Le racisme, bien sûr, est loin d’être le seul problème avec lequel le politiquement correct intervient. Mais, historiquement, dans son exemple, il est plus facile d’expliquer les pièges de l’ambiguïté, qui tombent parfois même dans les codes de conduite stricts prescrits presque dès la naissance. Personne ne sait avec certitude si la princesse de Kent allait, en portant une broche de blackamoor antique, insulter sa future parente, Megan Markle (la future épouse du prince Harry a des racines africaines). Mais le modernisme colonial, rappelant les temps de l’exploitation raciale, est aujourd’hui perçu très différemment par rapport à il ya deux siècles. Pour l'un, il s'agit d'un accessoire innocent de la collection familiale, pour l'autre, de la stigmatisation historique.
Deux optiques, deux systèmes de valeurs - et dans un monde où les guerres de réseau se déroulent en quelques secondes, et informer, hélas, prend beaucoup plus de temps, elles vont inévitablement se heurter. Mais ils doivent vérifier de temps en temps quelles sont les règles de l’auberge. Ce qui peut encore être permis (bronzage) et ce qui ne l'est pas (bronzage sous le signe "African Queen"). Lorsque le jour ne passe pas et que quelqu'un ne pointe pas le doigt et crie l'un des mots magiques ("racisme!", "Xénophobie!", "Appropriation!"), Il est facile de se convaincre que le politiquement correct est allé trop loin et transformé en parodie. Il est certainement plus facile que de comprendre la situation et de respecter les sentiments des autres.

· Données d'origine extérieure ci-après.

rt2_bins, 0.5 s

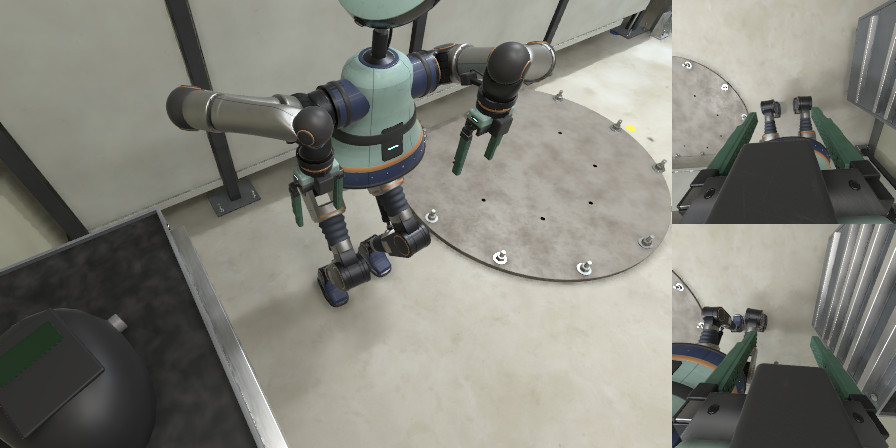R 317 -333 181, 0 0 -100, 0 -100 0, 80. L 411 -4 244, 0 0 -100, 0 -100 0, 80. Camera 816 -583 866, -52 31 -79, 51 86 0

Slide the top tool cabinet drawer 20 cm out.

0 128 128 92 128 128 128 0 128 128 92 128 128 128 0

L’idée du politiquement correct est la même qu’il ya plusieurs siècles, quand il n’existait pas de terme: servir de tampon à des traditions ethniques et culturelles contradictoires et à des images du monde. Lorsque cela ne fonctionne pas, le litige peut rapidement devenir incontrôlable et l'indignation peut aller bien au-delà des limites des commentaires sur les réseaux sociaux. Comme dans le cas du fameux sweat-shirt «Coolest Monkey in the Jungle», son apparition a pris fin avec le pogrom des magasins H & M en Afrique du Sud et les menaces pesant sur les parents du mannequin Liam Mango, âgé de cinq ans, qui ont même dû changer de domicile pour des raisons de sécurité.

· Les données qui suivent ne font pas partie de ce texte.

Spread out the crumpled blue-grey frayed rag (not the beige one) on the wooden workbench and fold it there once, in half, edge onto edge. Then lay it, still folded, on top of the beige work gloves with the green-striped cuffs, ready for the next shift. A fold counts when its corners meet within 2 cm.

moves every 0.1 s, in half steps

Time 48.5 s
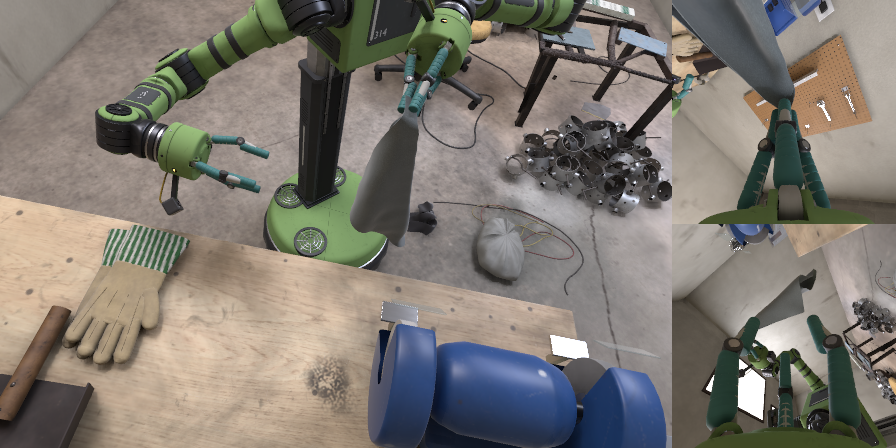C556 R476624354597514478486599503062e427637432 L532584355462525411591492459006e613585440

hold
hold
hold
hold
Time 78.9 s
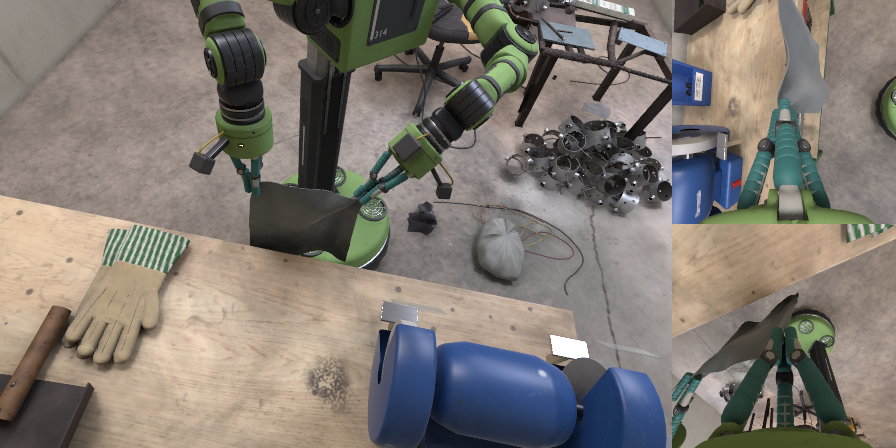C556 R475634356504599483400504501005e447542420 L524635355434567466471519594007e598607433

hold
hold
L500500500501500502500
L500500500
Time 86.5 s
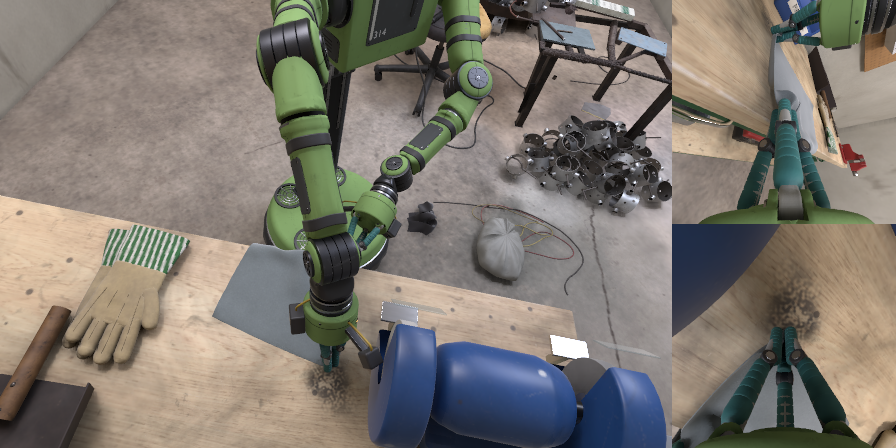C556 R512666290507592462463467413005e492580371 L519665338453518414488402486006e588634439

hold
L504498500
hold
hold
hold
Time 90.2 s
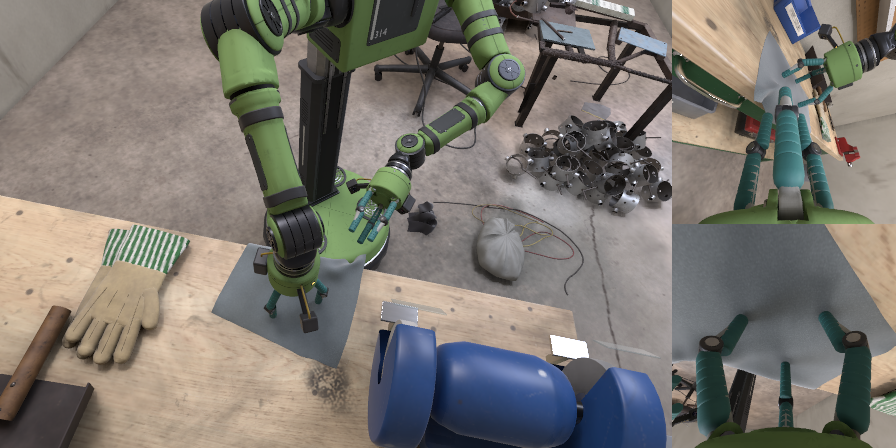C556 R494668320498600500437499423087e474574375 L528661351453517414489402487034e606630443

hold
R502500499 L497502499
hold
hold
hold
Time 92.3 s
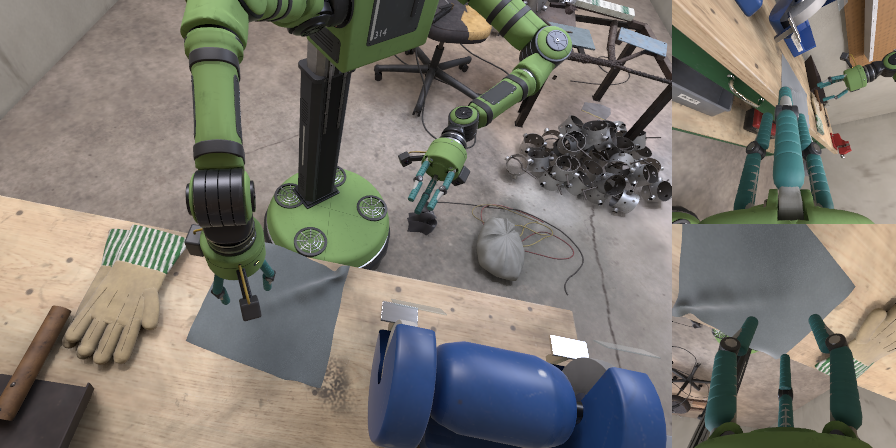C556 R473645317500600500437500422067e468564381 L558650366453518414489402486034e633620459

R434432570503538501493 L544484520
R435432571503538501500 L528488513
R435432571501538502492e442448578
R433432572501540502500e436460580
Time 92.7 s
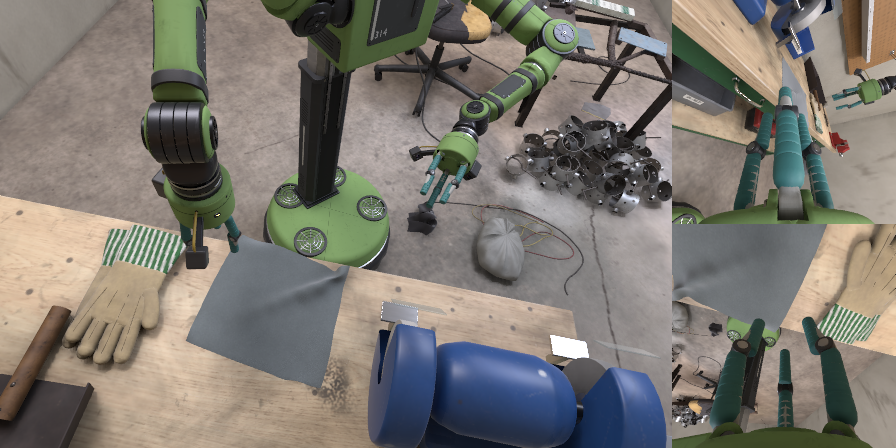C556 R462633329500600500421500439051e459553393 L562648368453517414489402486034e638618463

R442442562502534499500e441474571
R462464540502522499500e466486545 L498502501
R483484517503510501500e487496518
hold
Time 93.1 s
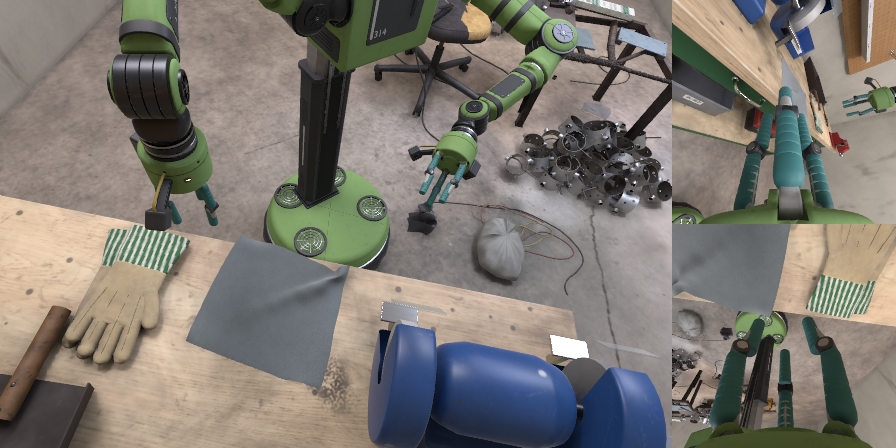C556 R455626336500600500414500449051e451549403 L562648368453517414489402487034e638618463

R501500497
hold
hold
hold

Le politiquement correct a parfois besoin d'être interrogé avec passion - pour son propre bien. Cela devrait permettre aux gens de s’entendre avant de prendre la fourche - et c’est pourquoi, tout d’abord, vous ne devriez pas le rejeter. Il n’est pas particulièrement pratique - chaque matin de vérifier si la frontière s’est déplacée du jour au lendemain ou non. Mais il vaut toujours mieux sauvegarder les infractions.